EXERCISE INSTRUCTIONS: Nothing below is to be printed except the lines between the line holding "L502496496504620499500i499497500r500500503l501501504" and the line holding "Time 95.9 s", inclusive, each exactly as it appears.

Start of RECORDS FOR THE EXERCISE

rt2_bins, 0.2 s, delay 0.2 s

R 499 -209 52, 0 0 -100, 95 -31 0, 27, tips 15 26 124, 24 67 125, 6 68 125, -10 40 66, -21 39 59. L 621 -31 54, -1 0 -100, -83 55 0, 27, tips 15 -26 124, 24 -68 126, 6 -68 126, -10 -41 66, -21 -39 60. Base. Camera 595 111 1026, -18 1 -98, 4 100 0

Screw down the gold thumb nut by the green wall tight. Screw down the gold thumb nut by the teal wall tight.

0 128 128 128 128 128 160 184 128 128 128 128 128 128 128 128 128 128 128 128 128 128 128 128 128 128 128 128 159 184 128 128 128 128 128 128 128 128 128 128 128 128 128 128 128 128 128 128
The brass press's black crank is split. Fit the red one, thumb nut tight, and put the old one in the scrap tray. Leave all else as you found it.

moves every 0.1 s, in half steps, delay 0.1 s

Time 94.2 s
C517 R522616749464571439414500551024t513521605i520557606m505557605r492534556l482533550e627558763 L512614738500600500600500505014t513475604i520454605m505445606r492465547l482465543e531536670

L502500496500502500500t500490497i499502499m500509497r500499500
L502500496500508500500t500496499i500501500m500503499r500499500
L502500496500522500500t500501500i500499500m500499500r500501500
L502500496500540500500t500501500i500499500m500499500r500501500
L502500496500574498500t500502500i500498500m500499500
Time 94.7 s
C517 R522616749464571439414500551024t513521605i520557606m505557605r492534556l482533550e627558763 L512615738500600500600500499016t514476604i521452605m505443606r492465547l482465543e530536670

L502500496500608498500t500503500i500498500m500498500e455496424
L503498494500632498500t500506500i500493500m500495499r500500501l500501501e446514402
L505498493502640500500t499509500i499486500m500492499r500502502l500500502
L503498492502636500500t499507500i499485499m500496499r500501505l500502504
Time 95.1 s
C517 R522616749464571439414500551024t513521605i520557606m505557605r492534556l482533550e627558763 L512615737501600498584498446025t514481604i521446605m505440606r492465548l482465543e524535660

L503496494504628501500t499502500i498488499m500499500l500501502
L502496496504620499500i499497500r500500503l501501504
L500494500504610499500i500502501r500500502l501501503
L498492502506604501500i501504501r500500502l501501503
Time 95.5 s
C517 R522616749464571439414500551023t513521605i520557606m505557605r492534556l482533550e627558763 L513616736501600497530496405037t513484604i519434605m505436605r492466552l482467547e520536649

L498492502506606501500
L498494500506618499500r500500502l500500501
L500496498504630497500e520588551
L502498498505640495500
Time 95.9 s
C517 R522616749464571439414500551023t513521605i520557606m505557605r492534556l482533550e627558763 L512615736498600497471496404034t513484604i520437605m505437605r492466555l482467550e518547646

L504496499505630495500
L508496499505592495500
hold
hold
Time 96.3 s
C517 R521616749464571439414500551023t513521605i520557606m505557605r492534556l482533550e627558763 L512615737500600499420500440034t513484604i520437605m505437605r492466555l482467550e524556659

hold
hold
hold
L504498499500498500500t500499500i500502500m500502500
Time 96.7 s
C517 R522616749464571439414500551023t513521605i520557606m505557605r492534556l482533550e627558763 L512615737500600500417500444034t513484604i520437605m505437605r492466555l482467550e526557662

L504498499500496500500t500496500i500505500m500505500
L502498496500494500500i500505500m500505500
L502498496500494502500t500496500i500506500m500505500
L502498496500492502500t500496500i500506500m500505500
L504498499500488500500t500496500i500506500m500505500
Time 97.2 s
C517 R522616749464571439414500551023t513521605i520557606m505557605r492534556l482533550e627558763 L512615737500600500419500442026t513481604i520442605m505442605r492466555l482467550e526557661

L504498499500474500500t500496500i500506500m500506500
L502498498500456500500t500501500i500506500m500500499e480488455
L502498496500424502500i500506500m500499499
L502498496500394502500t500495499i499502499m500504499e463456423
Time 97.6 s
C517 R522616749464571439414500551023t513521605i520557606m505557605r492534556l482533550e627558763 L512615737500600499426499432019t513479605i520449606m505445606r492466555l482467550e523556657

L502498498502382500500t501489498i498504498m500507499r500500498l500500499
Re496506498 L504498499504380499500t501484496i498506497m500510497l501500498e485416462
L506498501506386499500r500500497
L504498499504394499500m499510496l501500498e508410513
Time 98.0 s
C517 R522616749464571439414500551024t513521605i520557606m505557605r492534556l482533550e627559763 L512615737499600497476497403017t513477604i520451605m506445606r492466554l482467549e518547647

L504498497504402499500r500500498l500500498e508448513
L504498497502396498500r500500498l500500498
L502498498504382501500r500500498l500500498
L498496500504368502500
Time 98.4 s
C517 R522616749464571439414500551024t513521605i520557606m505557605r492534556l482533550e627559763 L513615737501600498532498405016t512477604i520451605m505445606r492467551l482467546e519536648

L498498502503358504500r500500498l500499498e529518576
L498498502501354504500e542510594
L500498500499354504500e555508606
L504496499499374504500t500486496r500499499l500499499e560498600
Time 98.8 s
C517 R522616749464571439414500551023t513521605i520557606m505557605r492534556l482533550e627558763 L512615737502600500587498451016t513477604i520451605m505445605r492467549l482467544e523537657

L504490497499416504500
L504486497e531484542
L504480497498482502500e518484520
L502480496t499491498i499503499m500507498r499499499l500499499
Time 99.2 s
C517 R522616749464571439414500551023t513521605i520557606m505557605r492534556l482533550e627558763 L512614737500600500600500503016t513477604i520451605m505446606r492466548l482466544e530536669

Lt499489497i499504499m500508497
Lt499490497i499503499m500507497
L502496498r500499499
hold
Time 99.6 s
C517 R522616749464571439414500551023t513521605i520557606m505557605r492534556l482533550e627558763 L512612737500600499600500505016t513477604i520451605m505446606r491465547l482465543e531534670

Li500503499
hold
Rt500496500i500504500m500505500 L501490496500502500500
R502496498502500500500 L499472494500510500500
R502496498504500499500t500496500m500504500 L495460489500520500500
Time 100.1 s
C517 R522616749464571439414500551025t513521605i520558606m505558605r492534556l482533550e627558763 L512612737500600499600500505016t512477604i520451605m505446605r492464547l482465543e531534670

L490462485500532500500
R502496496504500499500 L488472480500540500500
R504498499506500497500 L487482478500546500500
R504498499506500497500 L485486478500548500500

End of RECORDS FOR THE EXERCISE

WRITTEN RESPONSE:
L502496496504620499500i499497500r500500503l501501504
L500494500504610499500i500502501r500500502l501501503
L498492502506604501500i501504501r500500502l501501503
Time 95.5 s
C517 R522616749464571439414500551023t513521605i520557606m505557605r492534556l482533550e627558763 L513616736501600497530496405037t513484604i519434605m505436605r492466552l482467547e520536649

L498492502506606501500
L498494500506618499500r500500502l500500501
L500496498504630497500e520588551
L502498498505640495500
Time 95.9 s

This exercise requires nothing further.